Diff4Splat: Controllable 4D Scene Generation with Latent Dynamic Reconstruction Models (2511.00503v1)

Published 1 Nov 2025 in cs.CV

Abstract: We introduce Diff4Splat, a feed-forward method that synthesizes controllable and explicit 4D scenes from a single image. Our approach unifies the generative priors of video diffusion models with geometry and motion constraints learned from large-scale 4D datasets. Given a single input image, a camera trajectory, and an optional text prompt, Diff4Splat directly predicts a deformable 3D Gaussian field that encodes appearance, geometry, and motion, all in a single forward pass, without test-time optimization or post-hoc refinement. At the core of our framework lies a video latent transformer, which augments video diffusion models to jointly capture spatio-temporal dependencies and predict time-varying 3D Gaussian primitives. Training is guided by objectives on appearance fidelity, geometric accuracy, and motion consistency, enabling Diff4Splat to synthesize high-quality 4D scenes in 30 seconds. We demonstrate the effectiveness of Diff4Splatacross video generation, novel view synthesis, and geometry extraction, where it matches or surpasses optimization-based methods for dynamic scene synthesis while being significantly more efficient.

Summary

The paper introduces a diffusion-based latent dynamic reconstruction model that efficiently generates deformable 3D Gaussian fields from a single image.
It integrates camera conditions and motion losses, achieving superior video synthesis metrics and significantly reducing reconstruction time.
The method enables unified video generation, novel view synthesis, and geometry extraction in a single forward pass, advancing 4D scene generation.

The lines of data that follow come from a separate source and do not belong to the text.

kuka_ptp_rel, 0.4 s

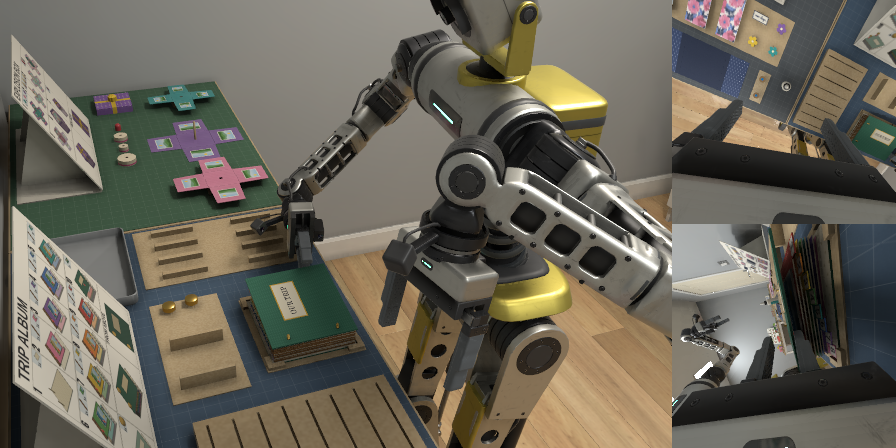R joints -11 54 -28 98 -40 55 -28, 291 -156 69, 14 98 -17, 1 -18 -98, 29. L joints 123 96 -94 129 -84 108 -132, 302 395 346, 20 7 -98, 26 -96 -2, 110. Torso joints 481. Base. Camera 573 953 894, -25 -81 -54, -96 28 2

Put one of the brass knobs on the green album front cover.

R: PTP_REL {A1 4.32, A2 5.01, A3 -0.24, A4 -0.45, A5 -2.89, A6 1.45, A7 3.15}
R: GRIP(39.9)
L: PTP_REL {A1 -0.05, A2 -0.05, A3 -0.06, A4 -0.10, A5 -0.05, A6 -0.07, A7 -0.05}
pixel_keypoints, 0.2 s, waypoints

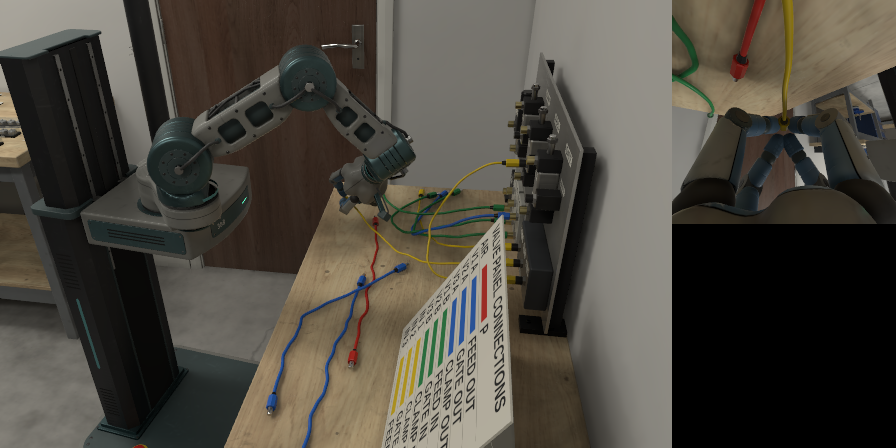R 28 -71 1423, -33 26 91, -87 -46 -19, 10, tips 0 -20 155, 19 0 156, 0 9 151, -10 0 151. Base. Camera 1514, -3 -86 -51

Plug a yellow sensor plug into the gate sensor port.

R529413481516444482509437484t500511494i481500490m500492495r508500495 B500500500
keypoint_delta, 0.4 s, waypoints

Diff4Splat: Controllable 4D Scene Generation with Latent Dynamic Reconstruction Models

Introduction

The paper "Diff4Splat: Controllable 4D Scene Generation with Latent Dynamic Reconstruction Models" introduces a novel approach for generating 4D scenes from a single image using a diffusion-based method. This approach aims to address the limitations of existing monocular 4D reconstruction methods, which often suffer from extensive optimization requirements or lack of flexibility. Diff4Splat unifies video diffusion models with geometry and motion constraints to efficiently predict a deformable 3D Gaussian field directly from a single image input. The resulting framework is capable of handling video generation, novel view synthesis, and geometry extraction in a single forward pass, significantly surpassing existing methods in both quality and efficiency.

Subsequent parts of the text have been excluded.